I’m convinced Bon wrote it. In my opinion only Bon would have written a line like “She told me to come but I was already there.” Brian never matched the verve or wit of Bon in his lyrics and it’s why I think so much of AC/DC’s mid-'80s output suffers even when the guitar work of the Youngs was as good as it ever was.

But what’s also really interesting about this song in light of the recent hullabaloo over Taurus and Led Zeppelin is how much the opening guitar riff sounds similar to Head East’s “Never Been Any Reason”. I didn’t know a hell of a lot about Head East before I started working on this book, but came across “Never Been Any Reason” in the process of doing my research and was blown away when I heard it for the first time. AC/DC opened for Head East in Milwaukee in 1977. So the two bands crossed paths.

6. “Rock ’N’ Roll Damnation”
(Powerage, 1978)

It’s hard to get my head around the fact Mick Wall, the British rock writer and author of AC/DC: Hell Ain’t a Bad Place to Be, called this “a two-bit piece of head-bopping guff.” Not sure what track he was listening to when he wrote that -- maybe he was having a bad day -- but for me it’s one of the last of AC/DC’s classic boogie tracks and probably the best.
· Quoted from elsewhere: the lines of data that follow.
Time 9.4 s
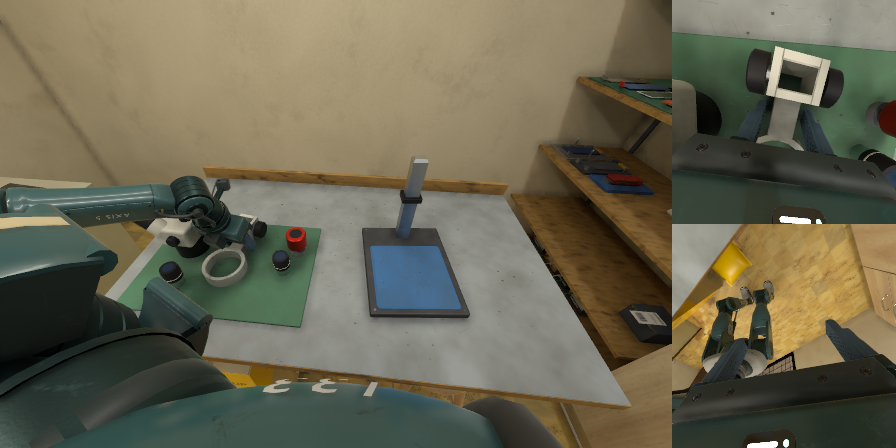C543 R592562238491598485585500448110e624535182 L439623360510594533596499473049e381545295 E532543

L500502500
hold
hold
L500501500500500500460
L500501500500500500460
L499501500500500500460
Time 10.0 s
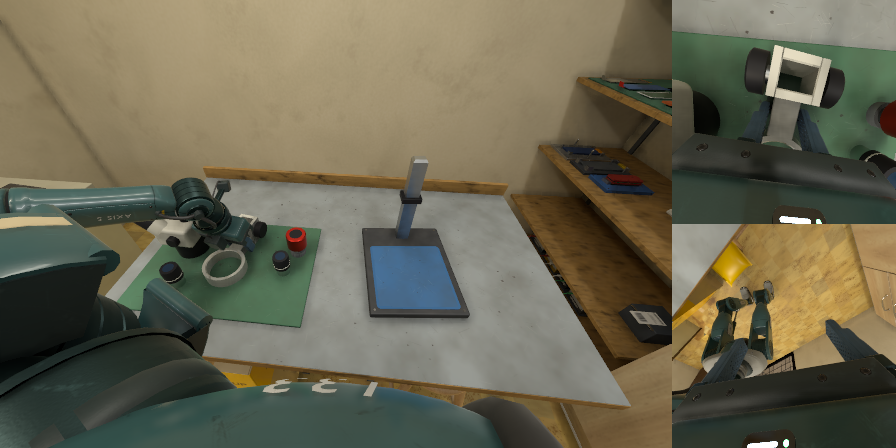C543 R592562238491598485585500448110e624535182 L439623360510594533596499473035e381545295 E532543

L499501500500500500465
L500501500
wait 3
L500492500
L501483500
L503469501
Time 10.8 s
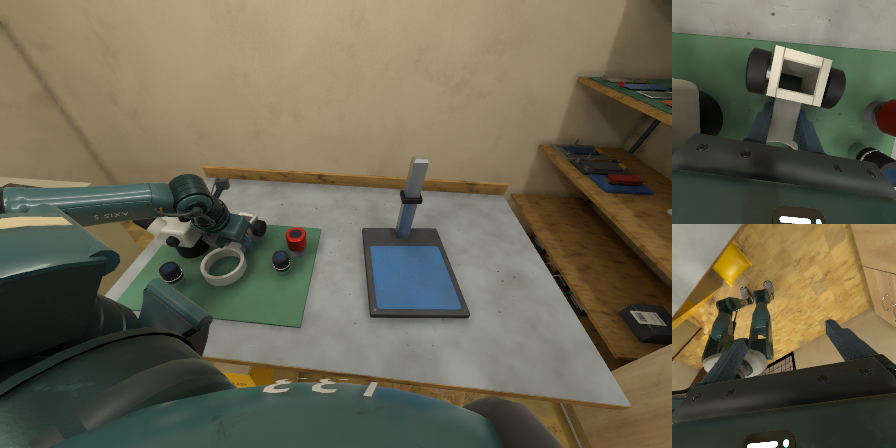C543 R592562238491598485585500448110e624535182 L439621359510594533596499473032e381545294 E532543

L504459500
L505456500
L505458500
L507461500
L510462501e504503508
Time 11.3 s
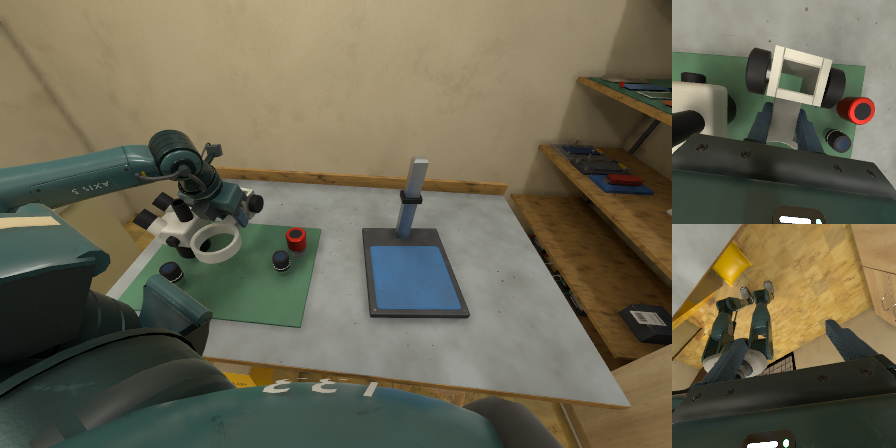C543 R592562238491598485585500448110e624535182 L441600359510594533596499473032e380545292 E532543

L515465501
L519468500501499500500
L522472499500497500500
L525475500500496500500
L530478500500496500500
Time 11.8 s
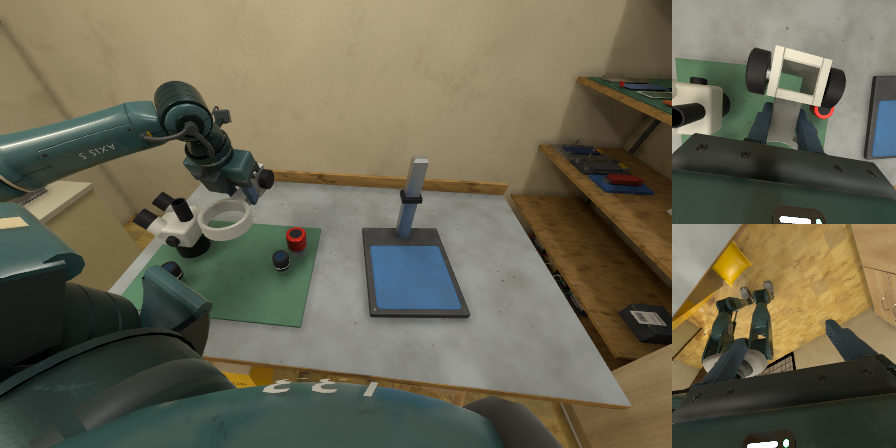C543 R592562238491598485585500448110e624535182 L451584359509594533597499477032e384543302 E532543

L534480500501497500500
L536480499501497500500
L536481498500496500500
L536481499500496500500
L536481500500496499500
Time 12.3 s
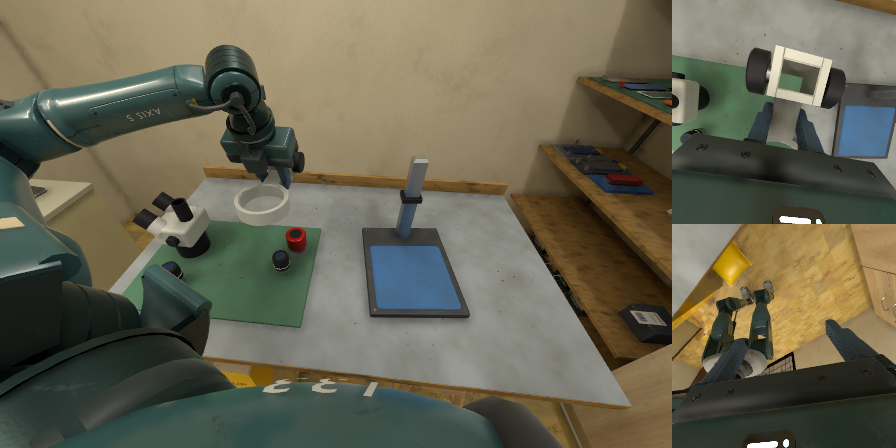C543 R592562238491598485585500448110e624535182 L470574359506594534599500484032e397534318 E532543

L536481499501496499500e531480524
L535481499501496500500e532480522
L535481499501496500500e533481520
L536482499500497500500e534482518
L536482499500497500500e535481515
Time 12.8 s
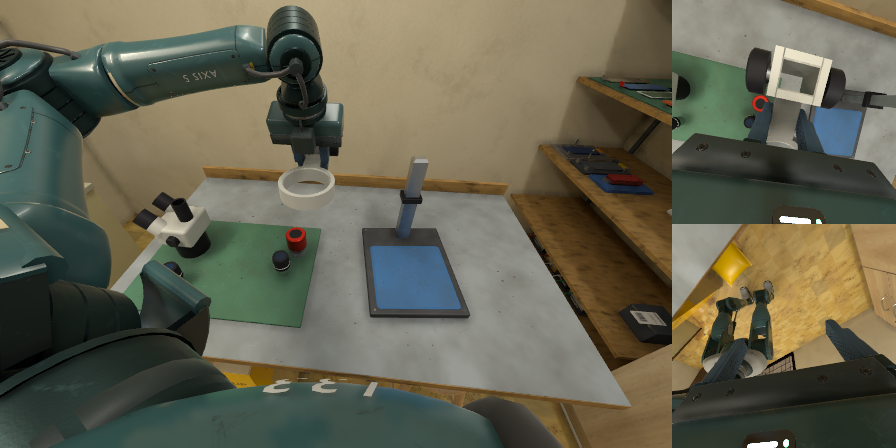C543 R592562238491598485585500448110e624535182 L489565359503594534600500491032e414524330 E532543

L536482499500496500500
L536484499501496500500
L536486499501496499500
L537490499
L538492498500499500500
Mark Evans loves it almost as much as he loves “Highway to Hell". It has everything you want in an AC/DC song plus shakers, tambourines and handclaps, a real Motown touch that George Young and Harry Vanda brought to bear on the recording. They did something similar with the John Paul Young hit “Love Is in the Air”. Percussion was an underlying feature of many early AC/DC songs. This one really grooves. I never get tired of hearing it.

“Rock ’n’ Roll Damnation” was AC/DC’s first hit in the UK charts and a lot of the credit has to go to Michael Klenfner, best known as the fat guy with the moustache who stops Jake and Elwood backstage in the final reel of The Blues Brothers and offers them a recording contract. He was senior vice-president at Atlantic at the time, and insisted the band go back and record a radio-worthy single after they delivered the first cut of Powerage to New York.

Michael was a real champion of AC/DC behind the scenes at Atlantic, and never got the recognition he was due while he was still alive (he passed away in 2009). He ended up having a falling out with Atlantic president Jerry Greenberg over the choice of producer for Highway to Hell and got fired. But it was Klenfner who arguably did more for the band than anyone else while they were at Atlantic. His story deserves to be known by the fans.